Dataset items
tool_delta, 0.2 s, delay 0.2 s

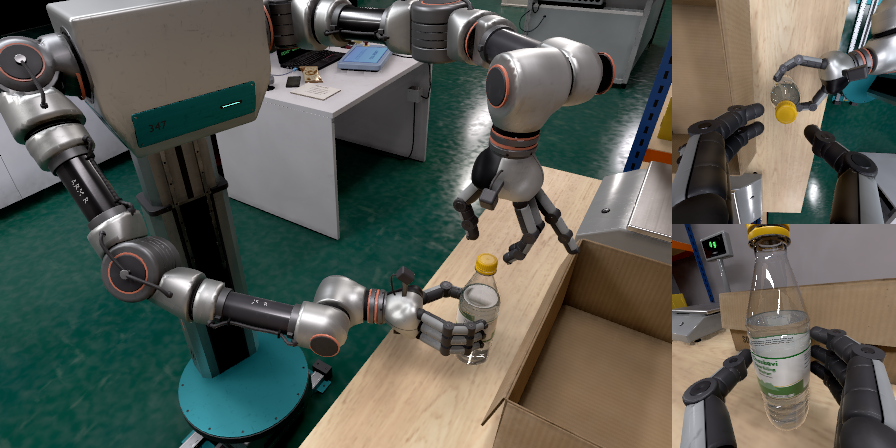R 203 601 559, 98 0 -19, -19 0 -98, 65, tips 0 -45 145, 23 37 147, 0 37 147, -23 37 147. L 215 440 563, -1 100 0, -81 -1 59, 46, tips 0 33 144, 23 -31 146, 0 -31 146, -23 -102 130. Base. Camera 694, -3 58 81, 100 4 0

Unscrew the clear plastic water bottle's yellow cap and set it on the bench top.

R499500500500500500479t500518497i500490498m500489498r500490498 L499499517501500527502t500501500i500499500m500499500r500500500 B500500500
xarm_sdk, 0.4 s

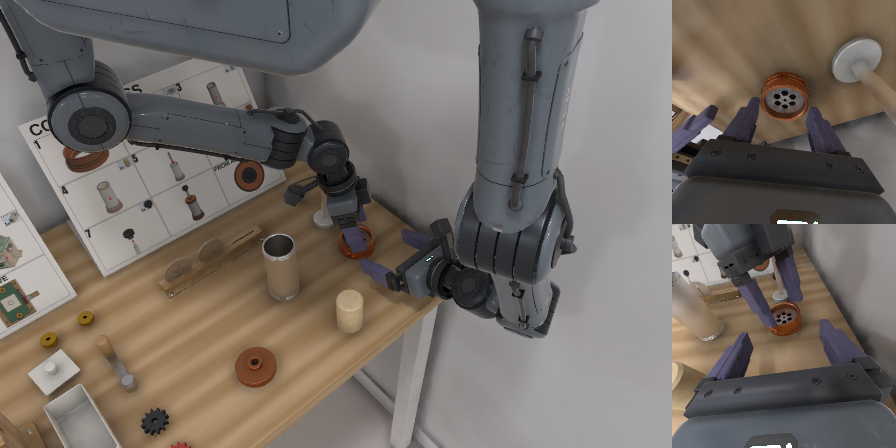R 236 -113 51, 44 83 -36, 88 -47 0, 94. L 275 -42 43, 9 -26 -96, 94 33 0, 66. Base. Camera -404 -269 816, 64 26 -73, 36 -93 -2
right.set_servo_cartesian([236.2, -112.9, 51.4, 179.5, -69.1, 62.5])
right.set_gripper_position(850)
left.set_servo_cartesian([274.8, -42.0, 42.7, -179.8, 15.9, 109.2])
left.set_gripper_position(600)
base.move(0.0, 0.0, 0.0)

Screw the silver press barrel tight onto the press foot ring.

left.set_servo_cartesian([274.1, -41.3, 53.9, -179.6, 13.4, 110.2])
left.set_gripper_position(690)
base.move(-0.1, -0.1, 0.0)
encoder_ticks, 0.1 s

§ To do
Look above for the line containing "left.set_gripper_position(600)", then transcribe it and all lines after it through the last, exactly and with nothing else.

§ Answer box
left.set_gripper_position(600)
base.move(0.0, 0.0, 0.0)

Screw the silver press barrel tight onto the press foot ring.

left.set_servo_cartesian([274.1, -41.3, 53.9, -179.6, 13.4, 110.2])
left.set_gripper_position(690)
base.move(-0.1, -0.1, 0.0)
encoder_ticks, 0.1 s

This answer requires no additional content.